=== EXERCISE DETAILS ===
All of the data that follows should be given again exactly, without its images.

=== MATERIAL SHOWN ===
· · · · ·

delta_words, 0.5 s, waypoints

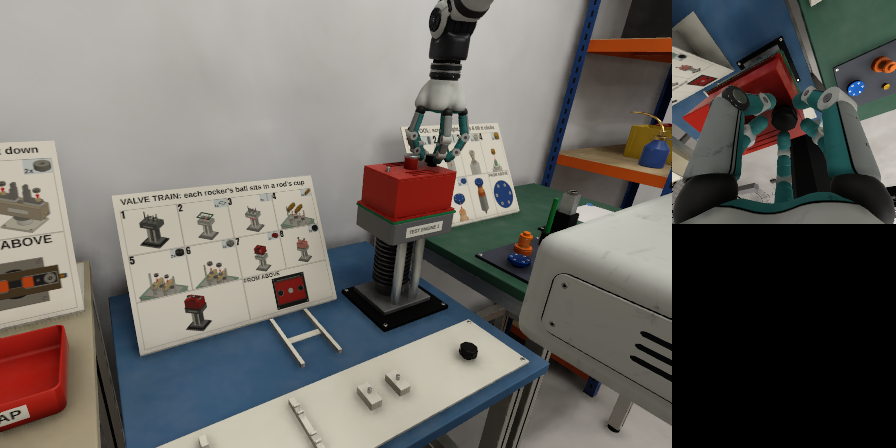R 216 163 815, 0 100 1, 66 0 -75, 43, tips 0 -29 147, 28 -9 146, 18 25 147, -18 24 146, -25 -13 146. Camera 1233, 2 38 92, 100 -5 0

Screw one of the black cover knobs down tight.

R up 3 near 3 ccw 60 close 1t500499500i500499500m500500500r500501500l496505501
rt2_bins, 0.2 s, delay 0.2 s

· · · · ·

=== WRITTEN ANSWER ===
delta_words, 0.5 s, waypoints

R 216 163 815, 0 100 1, 66 0 -75, 43, tips 0 -29 147, 28 -9 146, 18 25 147, -18 24 146, -25 -13 146. Camera 1233, 2 38 92, 100 -5 0

Screw one of the black cover knobs down tight.

R up 3 near 3 ccw 60 close 1t500499500i500499500m500500500r500501500l496505501
rt2_bins, 0.2 s, delay 0.2 s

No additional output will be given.